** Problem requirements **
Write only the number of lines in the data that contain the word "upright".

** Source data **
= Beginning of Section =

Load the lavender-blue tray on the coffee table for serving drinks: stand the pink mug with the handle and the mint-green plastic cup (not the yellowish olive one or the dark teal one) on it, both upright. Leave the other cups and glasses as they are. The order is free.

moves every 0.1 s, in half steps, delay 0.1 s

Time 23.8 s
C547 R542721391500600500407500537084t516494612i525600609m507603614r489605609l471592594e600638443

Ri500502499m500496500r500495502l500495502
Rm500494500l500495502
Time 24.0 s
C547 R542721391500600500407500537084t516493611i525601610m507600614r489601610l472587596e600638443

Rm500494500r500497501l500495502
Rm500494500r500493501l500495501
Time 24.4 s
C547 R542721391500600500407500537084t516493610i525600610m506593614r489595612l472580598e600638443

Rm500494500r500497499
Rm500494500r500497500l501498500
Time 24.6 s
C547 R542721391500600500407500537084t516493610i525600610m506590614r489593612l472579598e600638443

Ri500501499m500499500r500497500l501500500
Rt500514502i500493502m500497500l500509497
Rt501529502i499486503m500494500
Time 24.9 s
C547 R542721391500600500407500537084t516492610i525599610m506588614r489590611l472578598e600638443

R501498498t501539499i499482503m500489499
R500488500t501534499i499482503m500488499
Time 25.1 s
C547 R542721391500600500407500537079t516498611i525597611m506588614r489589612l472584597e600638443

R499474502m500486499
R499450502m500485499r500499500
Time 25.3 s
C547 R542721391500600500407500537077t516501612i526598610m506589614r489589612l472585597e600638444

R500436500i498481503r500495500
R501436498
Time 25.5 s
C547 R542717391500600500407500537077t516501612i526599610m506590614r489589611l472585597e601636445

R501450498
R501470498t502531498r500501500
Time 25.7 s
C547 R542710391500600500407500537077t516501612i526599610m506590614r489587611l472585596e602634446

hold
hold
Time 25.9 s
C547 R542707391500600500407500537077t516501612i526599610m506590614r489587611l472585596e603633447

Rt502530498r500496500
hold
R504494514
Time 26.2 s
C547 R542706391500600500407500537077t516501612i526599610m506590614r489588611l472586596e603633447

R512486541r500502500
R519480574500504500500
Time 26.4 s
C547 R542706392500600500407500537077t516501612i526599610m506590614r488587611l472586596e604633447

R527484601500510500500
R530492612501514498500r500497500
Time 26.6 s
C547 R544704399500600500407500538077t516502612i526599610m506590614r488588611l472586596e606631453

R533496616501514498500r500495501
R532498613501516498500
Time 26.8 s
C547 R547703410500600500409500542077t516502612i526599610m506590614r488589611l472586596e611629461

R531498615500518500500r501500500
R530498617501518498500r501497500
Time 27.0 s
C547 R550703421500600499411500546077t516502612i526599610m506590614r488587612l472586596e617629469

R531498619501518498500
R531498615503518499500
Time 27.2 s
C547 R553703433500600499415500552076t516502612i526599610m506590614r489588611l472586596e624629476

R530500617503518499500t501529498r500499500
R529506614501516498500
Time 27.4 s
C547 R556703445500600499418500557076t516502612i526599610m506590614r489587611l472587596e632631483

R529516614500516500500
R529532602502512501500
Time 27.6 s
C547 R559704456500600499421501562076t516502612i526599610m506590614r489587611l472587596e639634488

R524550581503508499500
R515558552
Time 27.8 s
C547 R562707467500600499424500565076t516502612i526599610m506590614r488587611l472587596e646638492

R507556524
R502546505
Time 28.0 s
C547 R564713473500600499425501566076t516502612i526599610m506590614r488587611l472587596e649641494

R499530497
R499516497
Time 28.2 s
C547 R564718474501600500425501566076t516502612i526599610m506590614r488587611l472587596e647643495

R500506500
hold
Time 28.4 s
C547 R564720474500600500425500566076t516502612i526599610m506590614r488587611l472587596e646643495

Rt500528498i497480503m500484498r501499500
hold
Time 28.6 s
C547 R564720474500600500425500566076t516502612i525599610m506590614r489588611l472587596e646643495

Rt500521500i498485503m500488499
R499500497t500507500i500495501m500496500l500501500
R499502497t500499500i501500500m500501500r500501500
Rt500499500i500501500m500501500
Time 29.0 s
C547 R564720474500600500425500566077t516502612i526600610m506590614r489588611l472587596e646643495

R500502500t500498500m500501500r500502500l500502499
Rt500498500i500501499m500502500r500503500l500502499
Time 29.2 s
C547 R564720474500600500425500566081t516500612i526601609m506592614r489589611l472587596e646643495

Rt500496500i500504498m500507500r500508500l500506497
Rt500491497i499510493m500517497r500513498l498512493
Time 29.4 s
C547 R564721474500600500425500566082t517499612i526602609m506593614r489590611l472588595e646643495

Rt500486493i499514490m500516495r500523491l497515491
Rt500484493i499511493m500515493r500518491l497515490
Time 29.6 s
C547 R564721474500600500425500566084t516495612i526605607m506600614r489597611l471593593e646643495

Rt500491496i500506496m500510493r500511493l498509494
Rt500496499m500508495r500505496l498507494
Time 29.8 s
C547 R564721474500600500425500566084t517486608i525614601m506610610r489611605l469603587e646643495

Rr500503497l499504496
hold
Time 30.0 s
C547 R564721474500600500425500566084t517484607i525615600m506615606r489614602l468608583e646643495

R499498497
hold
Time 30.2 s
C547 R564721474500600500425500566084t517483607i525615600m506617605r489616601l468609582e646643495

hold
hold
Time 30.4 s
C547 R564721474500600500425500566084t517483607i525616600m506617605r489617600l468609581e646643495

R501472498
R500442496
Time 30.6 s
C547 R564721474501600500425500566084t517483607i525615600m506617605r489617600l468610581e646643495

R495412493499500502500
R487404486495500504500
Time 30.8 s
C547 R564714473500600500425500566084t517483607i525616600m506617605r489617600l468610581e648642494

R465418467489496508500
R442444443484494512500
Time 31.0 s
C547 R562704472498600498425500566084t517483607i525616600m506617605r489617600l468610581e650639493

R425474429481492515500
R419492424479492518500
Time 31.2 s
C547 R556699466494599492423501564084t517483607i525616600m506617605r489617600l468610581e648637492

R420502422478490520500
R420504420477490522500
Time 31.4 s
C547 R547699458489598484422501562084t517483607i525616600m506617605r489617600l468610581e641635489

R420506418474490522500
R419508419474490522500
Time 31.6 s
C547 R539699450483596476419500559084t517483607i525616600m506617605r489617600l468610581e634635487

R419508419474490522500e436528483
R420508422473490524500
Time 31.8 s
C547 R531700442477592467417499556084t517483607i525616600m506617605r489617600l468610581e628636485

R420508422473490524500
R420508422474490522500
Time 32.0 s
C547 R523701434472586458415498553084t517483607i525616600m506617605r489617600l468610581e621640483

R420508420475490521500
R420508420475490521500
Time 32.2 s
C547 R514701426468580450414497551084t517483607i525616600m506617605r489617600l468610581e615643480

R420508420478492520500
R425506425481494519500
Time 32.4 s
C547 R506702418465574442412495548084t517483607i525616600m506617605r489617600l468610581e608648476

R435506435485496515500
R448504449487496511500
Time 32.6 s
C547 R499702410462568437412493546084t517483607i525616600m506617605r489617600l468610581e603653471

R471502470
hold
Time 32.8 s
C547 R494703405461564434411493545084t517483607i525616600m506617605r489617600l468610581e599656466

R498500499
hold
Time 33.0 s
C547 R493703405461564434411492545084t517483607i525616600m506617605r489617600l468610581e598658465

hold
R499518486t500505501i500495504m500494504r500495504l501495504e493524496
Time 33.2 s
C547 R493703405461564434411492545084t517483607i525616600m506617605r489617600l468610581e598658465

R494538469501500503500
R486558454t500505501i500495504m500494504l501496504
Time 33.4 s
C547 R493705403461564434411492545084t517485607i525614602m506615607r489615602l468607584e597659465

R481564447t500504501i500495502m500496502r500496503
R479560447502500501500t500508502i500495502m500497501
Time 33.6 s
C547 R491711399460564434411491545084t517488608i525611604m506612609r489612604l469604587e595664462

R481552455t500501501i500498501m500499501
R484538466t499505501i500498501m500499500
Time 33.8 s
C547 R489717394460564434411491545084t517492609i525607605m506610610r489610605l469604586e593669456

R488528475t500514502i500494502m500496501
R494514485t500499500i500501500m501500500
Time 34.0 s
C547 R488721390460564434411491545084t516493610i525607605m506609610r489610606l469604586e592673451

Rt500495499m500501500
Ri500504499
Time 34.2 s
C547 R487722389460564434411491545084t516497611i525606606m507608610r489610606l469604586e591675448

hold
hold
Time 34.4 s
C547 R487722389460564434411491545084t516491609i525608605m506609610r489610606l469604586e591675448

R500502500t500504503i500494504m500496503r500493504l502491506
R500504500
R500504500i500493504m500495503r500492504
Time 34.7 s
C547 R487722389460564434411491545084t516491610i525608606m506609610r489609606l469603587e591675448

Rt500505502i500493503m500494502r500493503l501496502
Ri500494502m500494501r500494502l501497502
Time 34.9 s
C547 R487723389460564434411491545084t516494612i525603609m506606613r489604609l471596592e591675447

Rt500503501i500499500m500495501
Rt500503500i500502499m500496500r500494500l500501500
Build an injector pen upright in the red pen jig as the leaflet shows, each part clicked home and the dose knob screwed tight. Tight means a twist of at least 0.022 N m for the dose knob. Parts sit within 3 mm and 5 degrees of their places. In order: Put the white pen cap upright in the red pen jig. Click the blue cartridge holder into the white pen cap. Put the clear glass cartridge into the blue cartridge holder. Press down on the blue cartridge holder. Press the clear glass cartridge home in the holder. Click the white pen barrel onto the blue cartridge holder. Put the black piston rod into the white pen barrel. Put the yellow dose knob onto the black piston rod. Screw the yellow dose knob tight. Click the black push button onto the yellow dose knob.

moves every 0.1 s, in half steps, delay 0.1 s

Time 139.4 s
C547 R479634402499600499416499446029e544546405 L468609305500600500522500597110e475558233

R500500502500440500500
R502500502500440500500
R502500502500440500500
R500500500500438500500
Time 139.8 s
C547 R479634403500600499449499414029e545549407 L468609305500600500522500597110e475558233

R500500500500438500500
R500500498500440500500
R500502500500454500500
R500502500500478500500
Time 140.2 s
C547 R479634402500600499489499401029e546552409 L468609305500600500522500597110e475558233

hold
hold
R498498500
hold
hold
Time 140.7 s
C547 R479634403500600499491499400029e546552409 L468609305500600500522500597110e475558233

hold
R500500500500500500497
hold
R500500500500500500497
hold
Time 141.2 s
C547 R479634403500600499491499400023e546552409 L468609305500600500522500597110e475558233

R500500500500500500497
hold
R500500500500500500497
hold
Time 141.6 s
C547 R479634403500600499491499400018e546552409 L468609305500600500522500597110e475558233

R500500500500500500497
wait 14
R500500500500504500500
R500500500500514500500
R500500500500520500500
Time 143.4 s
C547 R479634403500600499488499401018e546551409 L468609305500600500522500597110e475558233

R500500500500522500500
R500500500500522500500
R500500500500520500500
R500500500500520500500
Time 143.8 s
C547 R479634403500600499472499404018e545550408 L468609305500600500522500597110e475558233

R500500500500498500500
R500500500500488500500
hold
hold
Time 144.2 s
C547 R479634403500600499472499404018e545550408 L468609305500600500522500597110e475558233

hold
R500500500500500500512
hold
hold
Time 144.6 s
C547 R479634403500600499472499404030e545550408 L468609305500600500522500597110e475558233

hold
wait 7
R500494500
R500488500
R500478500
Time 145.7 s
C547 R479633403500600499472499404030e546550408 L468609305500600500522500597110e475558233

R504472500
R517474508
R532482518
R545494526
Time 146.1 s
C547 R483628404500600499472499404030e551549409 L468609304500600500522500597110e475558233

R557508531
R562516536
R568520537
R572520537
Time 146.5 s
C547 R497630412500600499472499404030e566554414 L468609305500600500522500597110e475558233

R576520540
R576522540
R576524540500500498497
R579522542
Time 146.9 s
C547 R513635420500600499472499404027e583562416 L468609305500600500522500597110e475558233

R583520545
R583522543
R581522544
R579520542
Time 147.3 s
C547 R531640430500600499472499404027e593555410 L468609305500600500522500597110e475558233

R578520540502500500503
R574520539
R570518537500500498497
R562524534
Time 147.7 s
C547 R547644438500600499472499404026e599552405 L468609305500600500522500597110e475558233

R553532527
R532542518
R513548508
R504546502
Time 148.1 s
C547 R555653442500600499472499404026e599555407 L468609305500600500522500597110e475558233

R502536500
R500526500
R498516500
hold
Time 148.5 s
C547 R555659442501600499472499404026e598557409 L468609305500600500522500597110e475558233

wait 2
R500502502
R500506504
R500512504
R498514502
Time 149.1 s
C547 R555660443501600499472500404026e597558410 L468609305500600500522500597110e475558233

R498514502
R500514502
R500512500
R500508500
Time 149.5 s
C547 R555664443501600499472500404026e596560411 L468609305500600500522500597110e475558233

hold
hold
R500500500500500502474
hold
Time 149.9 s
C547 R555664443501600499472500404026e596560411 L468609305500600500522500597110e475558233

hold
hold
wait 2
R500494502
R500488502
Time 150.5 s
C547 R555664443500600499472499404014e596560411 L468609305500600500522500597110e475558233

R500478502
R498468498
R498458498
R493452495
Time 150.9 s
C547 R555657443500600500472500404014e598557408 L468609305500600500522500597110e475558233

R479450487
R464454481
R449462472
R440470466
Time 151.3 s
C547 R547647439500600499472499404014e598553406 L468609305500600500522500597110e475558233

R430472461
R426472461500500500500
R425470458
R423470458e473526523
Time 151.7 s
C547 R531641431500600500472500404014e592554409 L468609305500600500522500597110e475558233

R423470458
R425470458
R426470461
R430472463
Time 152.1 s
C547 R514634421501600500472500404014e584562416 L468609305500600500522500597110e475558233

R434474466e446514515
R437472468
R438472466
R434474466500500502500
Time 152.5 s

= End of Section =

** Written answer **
2